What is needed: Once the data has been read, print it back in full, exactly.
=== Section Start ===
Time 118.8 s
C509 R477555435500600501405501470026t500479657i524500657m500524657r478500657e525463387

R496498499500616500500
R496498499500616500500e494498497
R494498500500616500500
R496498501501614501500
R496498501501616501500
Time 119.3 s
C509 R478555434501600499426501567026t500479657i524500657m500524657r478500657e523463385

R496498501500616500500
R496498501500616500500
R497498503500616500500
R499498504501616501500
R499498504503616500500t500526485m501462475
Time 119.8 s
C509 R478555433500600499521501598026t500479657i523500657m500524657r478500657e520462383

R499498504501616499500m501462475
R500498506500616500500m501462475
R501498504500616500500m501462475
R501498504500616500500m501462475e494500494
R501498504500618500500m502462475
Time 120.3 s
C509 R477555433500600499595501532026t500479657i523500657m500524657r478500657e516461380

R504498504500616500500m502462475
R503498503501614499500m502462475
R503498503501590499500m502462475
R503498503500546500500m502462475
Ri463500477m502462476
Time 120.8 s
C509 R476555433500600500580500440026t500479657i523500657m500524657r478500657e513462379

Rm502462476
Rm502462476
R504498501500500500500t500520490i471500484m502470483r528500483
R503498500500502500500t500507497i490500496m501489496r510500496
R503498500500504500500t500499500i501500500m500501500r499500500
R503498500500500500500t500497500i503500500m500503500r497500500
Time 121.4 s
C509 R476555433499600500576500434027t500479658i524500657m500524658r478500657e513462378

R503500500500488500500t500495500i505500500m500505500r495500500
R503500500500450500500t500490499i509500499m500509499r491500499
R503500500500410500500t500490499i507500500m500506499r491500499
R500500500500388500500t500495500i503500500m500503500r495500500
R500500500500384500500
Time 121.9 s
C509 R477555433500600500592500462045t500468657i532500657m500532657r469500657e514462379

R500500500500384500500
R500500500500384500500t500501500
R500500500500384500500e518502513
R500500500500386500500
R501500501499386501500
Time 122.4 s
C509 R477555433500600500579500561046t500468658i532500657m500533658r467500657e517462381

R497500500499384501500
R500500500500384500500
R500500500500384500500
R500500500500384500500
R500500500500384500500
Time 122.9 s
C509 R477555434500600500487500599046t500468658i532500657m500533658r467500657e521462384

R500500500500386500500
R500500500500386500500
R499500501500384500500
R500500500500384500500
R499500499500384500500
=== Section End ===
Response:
Time 118.8 s
C509 R477555435500600501405501470026t500479657i524500657m500524657r478500657e525463387

R496498499500616500500
R496498499500616500500e494498497
R494498500500616500500
R496498501501614501500
R496498501501616501500
Time 119.3 s
C509 R478555434501600499426501567026t500479657i524500657m500524657r478500657e523463385

R496498501500616500500
R496498501500616500500
R497498503500616500500
R499498504501616501500
R499498504503616500500t500526485m501462475
Time 119.8 s
C509 R478555433500600499521501598026t500479657i523500657m500524657r478500657e520462383

R499498504501616499500m501462475
R500498506500616500500m501462475
R501498504500616500500m501462475
R501498504500616500500m501462475e494500494
R501498504500618500500m502462475
Time 120.3 s
C509 R477555433500600499595501532026t500479657i523500657m500524657r478500657e516461380

R504498504500616500500m502462475
R503498503501614499500m502462475
R503498503501590499500m502462475
R503498503500546500500m502462475
Ri463500477m502462476
Time 120.8 s
C509 R476555433500600500580500440026t500479657i523500657m500524657r478500657e513462379

Rm502462476
Rm502462476
R504498501500500500500t500520490i471500484m502470483r528500483
R503498500500502500500t500507497i490500496m501489496r510500496
R503498500500504500500t500499500i501500500m500501500r499500500
R503498500500500500500t500497500i503500500m500503500r497500500
Time 121.4 s
C509 R476555433499600500576500434027t500479658i524500657m500524658r478500657e513462378

R503500500500488500500t500495500i505500500m500505500r495500500
R503500500500450500500t500490499i509500499m500509499r491500499
R503500500500410500500t500490499i507500500m500506499r491500499
R500500500500388500500t500495500i503500500m500503500r495500500
R500500500500384500500
Time 121.9 s
C509 R477555433500600500592500462045t500468657i532500657m500532657r469500657e514462379

R500500500500384500500
R500500500500384500500t500501500
R500500500500384500500e518502513
R500500500500386500500
R501500501499386501500
Time 122.4 s
C509 R477555433500600500579500561046t500468658i532500657m500533658r467500657e517462381

R497500500499384501500
R500500500500384500500
R500500500500384500500
R500500500500384500500
R500500500500384500500
Time 122.9 s
C509 R477555434500600500487500599046t500468658i532500657m500533658r467500657e521462384

R500500500500386500500
R500500500500386500500
R499500501500384500500
R500500500500384500500
R499500499500384500500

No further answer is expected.